Saturday, September 27, 2014

Review of Happy Accidents: Serendipity in Modern Medical Breakthroughs by Morton A. Meyers

Our friend Taleb strongly recommended reading Happy Accidents: Serendipity in Modern Medical Breakthroughs by SUNY radiologist Morton Meyers:

"[A] controlled experiment can easily show absence of design in medical research: you compare the results of top-down directed research to randomly generated discoveries. Well, the U.S. government provides us with the perfect experiment for that: the National Cancer Institute that came out of the Nixon 'war on cancer' in the early 1970s.

'Despite the Herculean effort and enormous expense, only a few drugs for the treatment of cancer were found through NCI's centrally directed, targeted program. Over a twenty-year period of screening more than 144,000 plant extracts, representing about 15,000 species, not a single plant-based anticancer drug reached approved status. This failure stands in stark contrast to the discovery in the late 1950s of a major group of plant-derived cancer drugs, the Vinca Alcaloids -a discovery that came about by chance, not through directed research.'"
The point of Meyers' book is that almost none of the dozens of most important medical breakthroughs over the past century or so, especially in pharmaceuticals, would have been found by the current medical research system. Huge projects with NIH or other government funding are not what led to breakthrough discoveries. Physicians and scientists tinkering with accidental (serendipitous) discoveries is what has led to breakthroughs. Taleb sees a pattern in the researchers' stories:
  • The discoverer is almost always treated like an idiot by his colleagues. Meyers describes the vicious side effect of "peer reviewing".
  • Often people see the result but cannot connect the dots (researchers are autistic in their own way).
  • The members of the guild gives the researcher a hard time for not coming from their union. Pasteur was a chemist not a doctor/biologist.
  • Many of the results are initially discovered by an academic researchers who neglects the consequences because it is not his job.
Besides the National Cancer Institute that Taleb mentioned in his review, China is a good example of the failure of top-down research and over-organization. As was discussed in our review of The Party, the Chinese "elite consumes all of the potentially productive capital that innovators might otherwise use to create additional capital. So China's list of inventions is paltry."

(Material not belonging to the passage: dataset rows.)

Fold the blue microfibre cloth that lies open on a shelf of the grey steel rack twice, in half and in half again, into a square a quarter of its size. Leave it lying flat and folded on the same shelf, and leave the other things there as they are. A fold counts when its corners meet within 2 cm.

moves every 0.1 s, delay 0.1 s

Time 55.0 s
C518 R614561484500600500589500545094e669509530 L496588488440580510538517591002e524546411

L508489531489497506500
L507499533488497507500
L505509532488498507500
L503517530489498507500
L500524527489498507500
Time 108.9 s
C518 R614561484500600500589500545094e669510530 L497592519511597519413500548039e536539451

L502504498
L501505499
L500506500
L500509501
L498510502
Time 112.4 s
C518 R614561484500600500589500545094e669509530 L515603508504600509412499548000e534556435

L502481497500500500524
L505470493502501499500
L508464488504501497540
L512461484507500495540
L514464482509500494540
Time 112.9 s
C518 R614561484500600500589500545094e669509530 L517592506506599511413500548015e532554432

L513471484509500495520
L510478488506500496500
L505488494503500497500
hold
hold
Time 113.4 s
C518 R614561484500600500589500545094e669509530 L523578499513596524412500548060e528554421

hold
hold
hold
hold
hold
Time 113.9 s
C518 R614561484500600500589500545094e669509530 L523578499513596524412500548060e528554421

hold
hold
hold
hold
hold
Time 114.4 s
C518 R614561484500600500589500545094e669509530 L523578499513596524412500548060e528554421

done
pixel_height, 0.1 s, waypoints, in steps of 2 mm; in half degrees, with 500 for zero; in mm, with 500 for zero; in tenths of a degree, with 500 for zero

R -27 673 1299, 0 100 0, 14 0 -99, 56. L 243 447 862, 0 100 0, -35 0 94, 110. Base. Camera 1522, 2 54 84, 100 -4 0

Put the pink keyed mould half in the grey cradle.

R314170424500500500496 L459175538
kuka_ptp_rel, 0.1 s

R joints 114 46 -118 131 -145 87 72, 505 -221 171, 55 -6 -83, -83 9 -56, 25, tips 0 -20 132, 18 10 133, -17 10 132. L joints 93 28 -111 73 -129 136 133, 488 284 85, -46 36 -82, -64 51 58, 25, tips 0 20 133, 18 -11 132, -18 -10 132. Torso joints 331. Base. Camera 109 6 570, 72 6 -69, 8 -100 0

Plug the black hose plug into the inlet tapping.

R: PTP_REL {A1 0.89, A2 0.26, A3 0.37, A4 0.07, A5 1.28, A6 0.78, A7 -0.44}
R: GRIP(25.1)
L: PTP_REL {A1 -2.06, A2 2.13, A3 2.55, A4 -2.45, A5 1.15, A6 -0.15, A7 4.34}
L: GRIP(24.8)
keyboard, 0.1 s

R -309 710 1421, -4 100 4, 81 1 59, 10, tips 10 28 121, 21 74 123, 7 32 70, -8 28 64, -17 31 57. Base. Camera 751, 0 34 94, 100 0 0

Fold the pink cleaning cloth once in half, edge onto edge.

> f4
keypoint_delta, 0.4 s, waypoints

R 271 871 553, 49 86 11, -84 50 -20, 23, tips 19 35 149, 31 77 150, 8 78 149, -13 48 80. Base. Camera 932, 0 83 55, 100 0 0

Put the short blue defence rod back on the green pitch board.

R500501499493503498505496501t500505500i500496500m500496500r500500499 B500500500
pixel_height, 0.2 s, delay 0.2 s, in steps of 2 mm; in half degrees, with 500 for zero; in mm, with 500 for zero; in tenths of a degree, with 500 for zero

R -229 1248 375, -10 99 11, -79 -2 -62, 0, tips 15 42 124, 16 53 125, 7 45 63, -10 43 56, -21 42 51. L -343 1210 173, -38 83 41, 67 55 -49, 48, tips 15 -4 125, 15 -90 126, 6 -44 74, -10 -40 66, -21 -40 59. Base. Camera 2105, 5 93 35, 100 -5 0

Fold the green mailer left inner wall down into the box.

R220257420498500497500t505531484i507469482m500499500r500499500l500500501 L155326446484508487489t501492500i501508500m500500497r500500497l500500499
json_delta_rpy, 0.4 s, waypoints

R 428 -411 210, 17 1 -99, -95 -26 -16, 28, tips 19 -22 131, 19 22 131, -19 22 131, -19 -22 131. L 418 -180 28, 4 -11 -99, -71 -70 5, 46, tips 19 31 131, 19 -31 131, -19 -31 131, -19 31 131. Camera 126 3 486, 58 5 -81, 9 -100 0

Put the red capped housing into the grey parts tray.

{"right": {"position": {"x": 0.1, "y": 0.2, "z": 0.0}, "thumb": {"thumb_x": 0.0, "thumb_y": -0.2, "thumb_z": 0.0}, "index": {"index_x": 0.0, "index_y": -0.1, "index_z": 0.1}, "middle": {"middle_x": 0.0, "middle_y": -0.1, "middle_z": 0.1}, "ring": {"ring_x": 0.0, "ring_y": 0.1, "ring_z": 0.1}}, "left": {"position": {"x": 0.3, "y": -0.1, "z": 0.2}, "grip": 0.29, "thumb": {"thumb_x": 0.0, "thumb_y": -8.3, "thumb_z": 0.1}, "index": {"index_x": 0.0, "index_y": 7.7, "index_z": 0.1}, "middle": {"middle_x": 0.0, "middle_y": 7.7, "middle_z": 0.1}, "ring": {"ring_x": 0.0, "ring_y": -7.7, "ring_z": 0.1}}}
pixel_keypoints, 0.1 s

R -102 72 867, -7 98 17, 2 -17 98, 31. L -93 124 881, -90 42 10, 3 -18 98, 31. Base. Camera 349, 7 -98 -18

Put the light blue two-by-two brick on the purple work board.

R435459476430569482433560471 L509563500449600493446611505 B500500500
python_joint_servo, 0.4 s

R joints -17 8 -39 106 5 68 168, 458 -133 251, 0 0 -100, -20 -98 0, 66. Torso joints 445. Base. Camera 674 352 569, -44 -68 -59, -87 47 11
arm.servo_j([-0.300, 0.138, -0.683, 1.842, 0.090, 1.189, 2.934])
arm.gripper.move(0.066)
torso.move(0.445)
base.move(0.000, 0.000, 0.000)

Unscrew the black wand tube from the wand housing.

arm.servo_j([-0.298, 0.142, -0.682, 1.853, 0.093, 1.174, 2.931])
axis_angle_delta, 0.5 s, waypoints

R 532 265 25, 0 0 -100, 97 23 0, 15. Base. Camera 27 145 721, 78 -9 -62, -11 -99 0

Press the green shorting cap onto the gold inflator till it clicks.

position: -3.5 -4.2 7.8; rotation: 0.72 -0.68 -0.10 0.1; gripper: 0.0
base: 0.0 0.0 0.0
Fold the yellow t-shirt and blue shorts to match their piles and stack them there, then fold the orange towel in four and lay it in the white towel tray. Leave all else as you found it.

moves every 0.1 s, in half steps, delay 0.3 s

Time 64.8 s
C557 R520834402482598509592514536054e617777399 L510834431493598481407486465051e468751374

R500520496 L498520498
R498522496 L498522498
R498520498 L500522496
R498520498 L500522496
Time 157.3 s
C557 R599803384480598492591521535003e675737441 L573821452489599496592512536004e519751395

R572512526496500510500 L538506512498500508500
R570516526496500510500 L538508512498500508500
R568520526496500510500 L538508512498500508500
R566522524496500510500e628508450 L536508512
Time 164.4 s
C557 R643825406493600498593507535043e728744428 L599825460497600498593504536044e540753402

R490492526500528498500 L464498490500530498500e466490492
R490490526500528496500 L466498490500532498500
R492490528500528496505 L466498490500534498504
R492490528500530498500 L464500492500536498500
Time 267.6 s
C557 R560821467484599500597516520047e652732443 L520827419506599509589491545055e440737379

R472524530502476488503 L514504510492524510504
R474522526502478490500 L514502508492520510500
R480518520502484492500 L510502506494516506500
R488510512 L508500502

The other key insight from the book, which is sort of tangential to his thesis, is that medical discoveries are incredibly slow to be put into practice. Ignaz Semmelweis discovered in 1847 that medical students in Vienna were killing women with puerperal fever by conducting autopsies and then examining patients without washing their hands. Doctors were offended and it took decades for them to finally wash their hands.

There are some things I've read over the past several years that still aren't widely known. For example, while cholesterol levels too high may be bad, the optimal cholesterol is not zero, and it is higher than people think. There is a U-shaped curve where high cholesterol has the well-known cardiovascular effects, but low cholesterol leads to depression and suicide.

Another interesting one is that lithium levels in municipal drinking water are inversely associated with suicide. Note that lithium for mania is one of the breakthroughs in Meyers' book, and he writes that "another factor contributing to slow development of lithium therapy was the lack of commercial interest by pharmaceutical companies in this inexpensive, unpatentable mineral."

I wonder if there are all kinds of mineral deficiencies in the population, because there's something similar occurring with magnesium. This recent paper says that there is "more than sufficient evidence to implicate inadequate dietary magnesium as the main cause of treatment resistant depression, and that physicians should prescribe magnesium for treatment resistant depression". See also this Evolutionary Psychiatry post where she says that the Mg case studies remind her of "old fashioned papers, such as [the] one by John Cade about the use of lithium in mania."

She says that "there is a woeful lack of well-designed, decent-sized randomized controlled trials of various psychiatric disorders and magnesium supplementation." This is because there is no vig for anyone in increasing dietary Mg, and in fact it would torpedo the sales of the big pharma lucrative antidepressants if it works as advocates suspect it does.

I give this a 3/5 in that I wouldn't need to reread it again, but I agree 100% with Meyers' thesis.

1 comment:

Anonymous said...


You may enjoy Plague Time by Paul Ewald, which covers similar territory:

The book's message is that infections diseases have evolved in response to better sanitation and that the medical establishment has missed/ignored the implications of this. Ewald mentions Semmelweis and his struggle for acceptance early in the book.